Folgende Panels wären im Rahmen der Section möglich:
» Contemporary Meanings of Party Identification and Party Membership
» Effects of Voting Advice Applications on Electoral Behaviour
» Economic Voting
» Analysing European Elections
» Innovative Approaches to the Study of Voting Behaviour and Campaigns
» Strong and Weak Ties in Electoral Research
» Political Communication, Digital Campaigns and Elections
» Voting Systems and Electoral Reform
» Political Knowledge and Party Positions

Auch andere Panels oder Papers, die thematisch zur Section passen, sind willkommen.


Section Chairs:
Martin Schultze, Heinrich-Heine-Universität Düsseldorf (martin.schultze@uni-duesseldorf.de)
Sabrina Mayer, Johannes Gutenberg-Universität Mainz (mayer@politik.uni-mainz.de)

Untenstehend das Abstract der Section:
Section 07
Electoral Politics - An Interdisciplinary Perspective on Elections and Voting Behaviour

Undeniably, the right to vote can be seen as the most important form of political participation. Understanding and explaining voters’ behaviour remains unsurprisingly a crucial and complex scientific task that benefits from an interdisciplinary perspective. Recently, there have been a number of innovations and substantial improvements on our understanding of the voters’ decision making process that led to the development of sophisticated models of electoral choice and to methodological advancements in social science research methods. Various approaches have emerged that shed light on the question how social stratification, attitudinal, identitarian, rational, emotional and contextual factors and their relationship with one another affect the citizens’ voting behaviour.

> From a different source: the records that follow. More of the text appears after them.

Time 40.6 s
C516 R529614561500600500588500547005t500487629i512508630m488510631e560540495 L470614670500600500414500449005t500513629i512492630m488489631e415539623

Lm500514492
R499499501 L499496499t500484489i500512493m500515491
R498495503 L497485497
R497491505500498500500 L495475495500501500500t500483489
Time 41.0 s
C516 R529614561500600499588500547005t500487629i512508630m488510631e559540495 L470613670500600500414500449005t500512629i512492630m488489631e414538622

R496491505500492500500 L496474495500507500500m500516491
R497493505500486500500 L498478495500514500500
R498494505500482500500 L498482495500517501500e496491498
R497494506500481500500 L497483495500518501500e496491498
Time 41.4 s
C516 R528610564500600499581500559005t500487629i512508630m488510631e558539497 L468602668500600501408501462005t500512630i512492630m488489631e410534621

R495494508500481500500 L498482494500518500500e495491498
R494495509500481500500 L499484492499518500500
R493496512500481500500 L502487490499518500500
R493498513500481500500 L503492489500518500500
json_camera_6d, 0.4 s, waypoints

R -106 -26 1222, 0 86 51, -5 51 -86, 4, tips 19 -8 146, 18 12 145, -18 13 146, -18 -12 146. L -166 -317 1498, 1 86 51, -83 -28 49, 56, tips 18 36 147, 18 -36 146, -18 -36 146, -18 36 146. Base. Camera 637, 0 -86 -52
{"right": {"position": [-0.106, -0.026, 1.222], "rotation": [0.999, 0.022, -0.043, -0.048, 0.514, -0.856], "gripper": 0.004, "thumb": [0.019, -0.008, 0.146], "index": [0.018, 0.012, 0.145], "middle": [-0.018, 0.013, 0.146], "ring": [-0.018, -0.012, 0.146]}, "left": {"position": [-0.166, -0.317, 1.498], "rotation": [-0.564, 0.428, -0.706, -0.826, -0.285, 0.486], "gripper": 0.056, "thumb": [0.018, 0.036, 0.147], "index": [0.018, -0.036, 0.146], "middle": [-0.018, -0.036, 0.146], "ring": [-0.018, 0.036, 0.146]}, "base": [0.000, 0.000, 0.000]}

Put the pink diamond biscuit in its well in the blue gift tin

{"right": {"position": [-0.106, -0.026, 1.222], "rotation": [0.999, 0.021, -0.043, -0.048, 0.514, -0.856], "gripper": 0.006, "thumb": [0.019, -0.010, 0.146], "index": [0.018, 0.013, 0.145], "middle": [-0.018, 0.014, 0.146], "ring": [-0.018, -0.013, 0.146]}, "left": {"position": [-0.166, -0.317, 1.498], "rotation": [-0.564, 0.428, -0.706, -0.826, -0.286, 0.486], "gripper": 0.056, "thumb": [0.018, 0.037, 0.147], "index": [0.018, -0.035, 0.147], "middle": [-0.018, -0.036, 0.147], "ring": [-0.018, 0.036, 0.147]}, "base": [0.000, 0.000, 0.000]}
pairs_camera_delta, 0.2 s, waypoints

We ask for panels and papers that use any or integrate several of these approaches for a better understanding of voting behaviour at the national or European level. This section as well encourages submissions demonstrating methodological advancements in measurement, data collection and/or data analysis in electoral research.

In particular, we are interested in empirical, quantitative panels and papers that, for example, address the impact of class and religion or the relationship between party identification, candidate evaluations and issue orientations on voting behaviour. Furthermore, we welcome proposals analysing the influence of personality, emotions and effect on the decision making process as well as rational choice approaches that take into account the citizens’ political knowledge and their economic and retrospective evaluations.

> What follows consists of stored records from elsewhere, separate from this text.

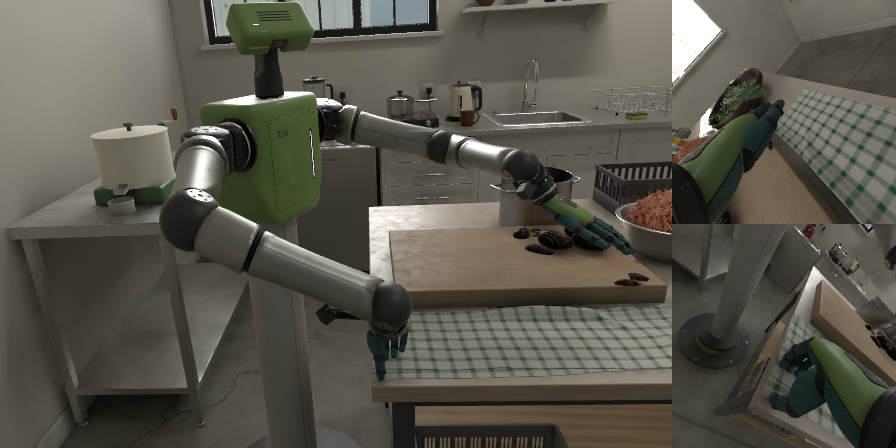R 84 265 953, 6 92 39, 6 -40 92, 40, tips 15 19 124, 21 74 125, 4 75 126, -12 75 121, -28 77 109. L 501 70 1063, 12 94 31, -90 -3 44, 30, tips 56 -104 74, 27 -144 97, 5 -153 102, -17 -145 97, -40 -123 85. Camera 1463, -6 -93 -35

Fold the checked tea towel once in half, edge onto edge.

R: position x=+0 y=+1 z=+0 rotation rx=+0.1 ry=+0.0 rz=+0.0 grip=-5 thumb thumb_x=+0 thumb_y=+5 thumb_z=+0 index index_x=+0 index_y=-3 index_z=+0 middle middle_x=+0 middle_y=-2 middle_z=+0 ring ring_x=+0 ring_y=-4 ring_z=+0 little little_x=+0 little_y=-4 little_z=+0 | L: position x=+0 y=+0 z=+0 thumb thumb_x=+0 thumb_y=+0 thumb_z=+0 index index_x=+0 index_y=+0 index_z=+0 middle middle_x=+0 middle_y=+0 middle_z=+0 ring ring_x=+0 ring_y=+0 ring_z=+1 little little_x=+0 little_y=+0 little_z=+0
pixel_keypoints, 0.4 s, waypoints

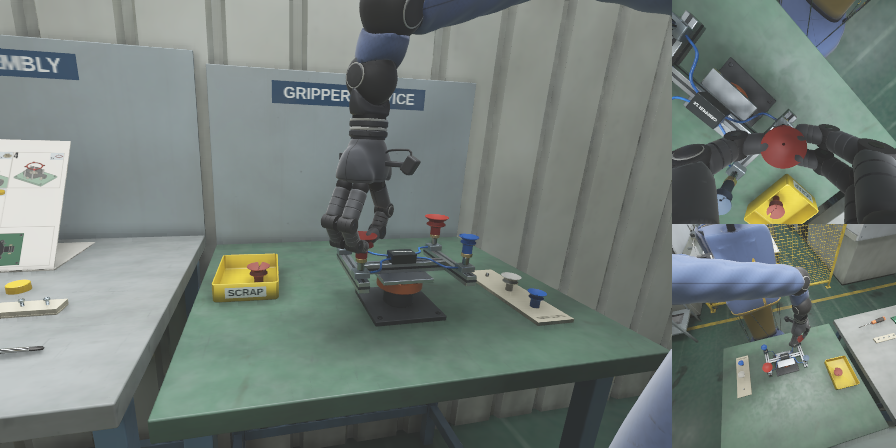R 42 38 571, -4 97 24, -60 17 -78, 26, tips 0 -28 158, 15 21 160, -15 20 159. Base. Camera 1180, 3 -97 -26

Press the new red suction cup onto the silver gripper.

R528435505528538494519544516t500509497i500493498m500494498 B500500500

Panels and papers addressing contextual factors, such as the electoral and party system, political culture, media system/the interplay of old and new media and the impact of the Internet and social networking sites (e.g. Facebook, Twitter) are also strongly encouraged. Contributions may deal with these or related topics in a longitudinal and/or comparative perspective as well as focusing on the dynamics in election campaigns.

Methodological driven panels and papers may highlight advantages and limitations of recent developments in measurement (e.g. multiple measures, measurement error and latent variable models), complex data collection techniques (e.g. rolling cross-section surveys, survey and lab experiments, big data) and/or statistical data analysis (e.g. multilevel analysis, multiple group comparisons, network analysis).

Due to this wide range of substantial and methodological issues, this section aims for pooling together young scholars from different sub-disciplines of political science as well as from related disciplines, such as sociology, psychology, economy and communication sciences, to benefit most by an interdisciplinary exchange and discussion.